CAPITU - Não quero nem saber! Já pensou você ...um padre? Rezando missa? Não dá para
acreditar. E eu? Onde é que eu fico nessa história?
BENTINHO - José Dias disse a mamãe que estamos namorando, e que isso pode atrapalhar
minha carreira de padre.
CAPITU – (ri e zombando, imitando um padre) Não entre para o convento, meu filho. Case e
gere mais um pecador. E para purgar seus pecados reze mil ave-marias!
CAPITU - Covarde! É o que você é. Um covarde grudado na mãezinha! Só agradar sua mãe é o
que interessa, não é? Pois se é assim, é melhor mesmo que a gente nunca mais se veja! Eu juro.
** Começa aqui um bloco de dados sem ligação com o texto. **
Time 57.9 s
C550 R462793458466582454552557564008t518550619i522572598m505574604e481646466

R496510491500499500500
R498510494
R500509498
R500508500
Nunca mais vou olhar sua cara. Seu falso! Eu lhe dou o melhor que eu tenho e você? Hein? Você
o que dá em troca? Hein? Você...
CAPITU - Não vou gastar minha juventude esperando você. Ah, isso não. Cansei de
ficar esperando, Bentinho.
BENTINHO - Mas preciso ir para o seminário pela minha mãe, a promessa que ela fez, você
sabe...
CAPITU - Ela nem se lembrava mais. Você é quem fica insistindo. Parece que é doido.
CAPITU - Aquele pobre agregado. Ele nunca foi com a minha cara.
BENTO - É como se fosse da família. Além do mais, tem a Prima Justina que vive lembrando a
promessa que mamãe fez e o Tio Cosme, esse nem tanto, mas a Prima Justina, meu Deus, que
mulher insuportável!
BENTO - Não é bem assim. Minha mãe tinha perdido um filho e não tinha esperanças de ter
outro. Estava doente...
CAPITU - Aí ela fez uma promessa para você cumprir, sei.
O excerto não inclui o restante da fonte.